Dec09 KembelNotes Kembel Notes
From OpenWetWare
Jump to navigationJump to search
Aaron Darling
Phylogenetic cobinning
- Illumina GAII can generate huge quantities of data for cheap - but they are short 80bp reads
- We want to place these reads on a reference phylogeny i.e. with pplacer
- Deep sequencing means multiple reads can come from the same organisms
- We may want to group together these similar sequences from the same/similar organisms and place them as a group onto the reference phylogeny
- Model linkage - a model of of partitioning all reads into sets that are linked (can be thought of as coming from same organism). Place these linked reads onto the reference phylogeny as a single leaf.

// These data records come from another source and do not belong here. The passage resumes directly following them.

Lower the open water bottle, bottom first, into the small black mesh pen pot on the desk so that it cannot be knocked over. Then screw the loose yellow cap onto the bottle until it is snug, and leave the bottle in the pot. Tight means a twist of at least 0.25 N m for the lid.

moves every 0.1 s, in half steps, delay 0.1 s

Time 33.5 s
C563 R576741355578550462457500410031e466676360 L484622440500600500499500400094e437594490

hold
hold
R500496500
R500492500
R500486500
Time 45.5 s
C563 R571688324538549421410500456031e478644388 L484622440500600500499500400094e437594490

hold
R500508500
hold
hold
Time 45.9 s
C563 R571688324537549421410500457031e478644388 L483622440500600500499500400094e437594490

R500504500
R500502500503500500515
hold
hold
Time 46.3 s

- Evaluate likelihood of different ways of partitioning set of all reads into linkage groups. Model linkage group size as coming from a gamma distribution, estimate parameters of the distribution with likelihood, figure out most likely way to cobin reads into linkage groups.
- Overall this approach allows the reads to share phylogenetic information among one another which can improve overall phylogenetic signal and improve placement of reads in a phylogenetic context
- Discussion points
- Not yet implemented
- Will require massive compute power - GSoC project using graphics card parallel computing may help
- What about reads with no similarity to known genomes? Can we use paired ends?
- Difference in rates of evolution
- Lateral gene transfer
- What does a linkage group mean - is it a 'species' or 'OTU'?
- Other sources of linkage information available?
- Will any of this matter with PacBio sequencing technology?
Data sets and metadata
- Should we set up a MySQL database that everyone can use to store, share and subset data?
- This will make it easier to make sure that people are working from the same version of data
- We will encourage people to provide metadata for all the data in the database
- Look into EML and metadata standards from NCEAS (ecoinformatics.org)
- Especially important for sharing code - we are probably reinventing the wheel
- Let's share scripts on iSEEM SVN - currently they mostly live on genbeo.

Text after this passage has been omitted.